MRC-University of Glasgow Centre For Virus Research, Glasgow, United Kingdom.
School of Computing Science, University of Glasgow, Glasgow, United Kingdom.
PLoS Comput Biol. 2020 May 26;16(5):e1007894. doi: 10.1371/journal.pcbi.1007894. eCollection 2020 May.
The rise in metagenomics has led to an exponential growth in virus discovery. However, the majority of these new virus sequences have no assigned host. Current machine learning approaches to predicting virus host interactions have a tendency to focus on nucleotide features, ignoring other representations of genomic information. Here we investigate the predictive potential of features generated from four different 'levels' of viral genome representation: nucleotide, amino acid, amino acid properties and protein domains. This more fully exploits the biological information present in the virus genomes. Over a hundred and eighty binary datasets for infecting versus non-infecting viruses at all taxonomic ranks of both eukaryote and prokaryote hosts were compiled. The viral genomes were converted into the four different levels of genome representation and twenty feature sets were generated by extracting k-mer compositions and predicted protein domains. We trained and tested Support Vector Machine, SVM, classifiers to compare the predictive capacity of each of these feature sets for each dataset. Our results show that all levels of genome representation are consistently predictive of host taxonomy and that prediction k-mer composition improves with increasing k-mer length for all k-mer based features. Using a phylogenetically aware holdout method, we demonstrate that the predictive feature sets contain signals reflecting both the evolutionary relationship between the viruses infecting related hosts, and host-mimicry. Our results demonstrate that incorporating a range of complementary features, generated purely from virus genome sequences, leads to improved accuracy for a range of virus host prediction tasks enabling computational assignment of host taxonomic information.

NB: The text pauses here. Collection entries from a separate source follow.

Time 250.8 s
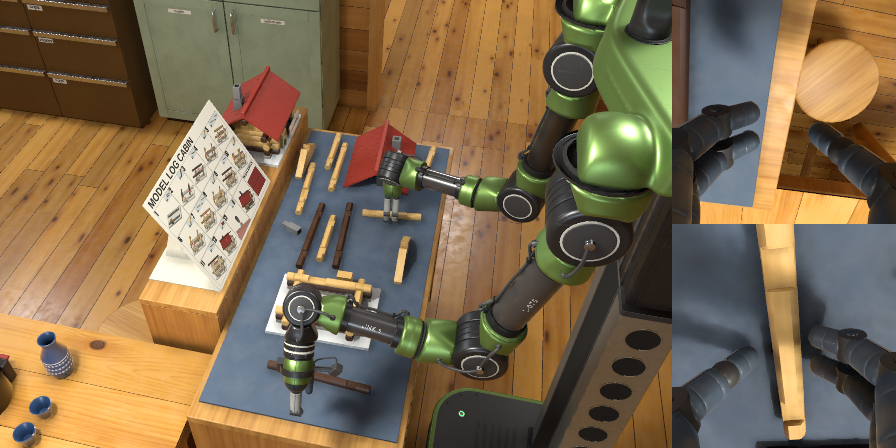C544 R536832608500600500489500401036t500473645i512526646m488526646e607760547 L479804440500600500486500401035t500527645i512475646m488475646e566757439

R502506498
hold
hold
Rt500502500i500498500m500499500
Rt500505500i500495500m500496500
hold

宏基因组学的兴起导致了病毒发现的指数级增长。然而,这些新的病毒序列大多数都没有指定的宿主。目前用于预测病毒宿主相互作用的机器学习方法往往侧重于核苷酸特征,而忽略了基因组信息的其他表示形式。在这里,我们研究了从病毒基因组表示的四个不同“层次”生成的特征的预测潜力:核苷酸、氨基酸、氨基酸性质和蛋白质结构域。这更充分地利用了病毒基因组中存在的生物学信息。我们收集了一百八十多个二元数据集,涵盖了真核生物和原核生物宿主的所有分类等级的感染性和非感染性病毒,这些数据集用于比较预测病毒宿主相互作用的特征集。我们将病毒基因组转换为四个不同的基因组表示层次,并通过提取 k-mer 组成和预测的蛋白质结构域生成了二十个特征集。我们训练和测试了支持向量机 (SVM) 分类器,以比较这些特征集中的每一个对每个数据集的预测能力。我们的结果表明,所有的基因组表示层次都能一致地预测宿主的分类学,并且随着 k-mer 长度的增加,基于 k-mer 的特征的预测性能也会提高。使用一种基于系统发育的保留方法,我们证明了预测特征集包含反映感染相关宿主的病毒之间进化关系的信号,以及宿主模拟。我们的结果表明,将一系列互补的特征(纯粹从病毒基因组序列中生成)结合起来,可以提高一系列病毒宿主预测任务的准确性,从而实现宿主分类信息的计算分配。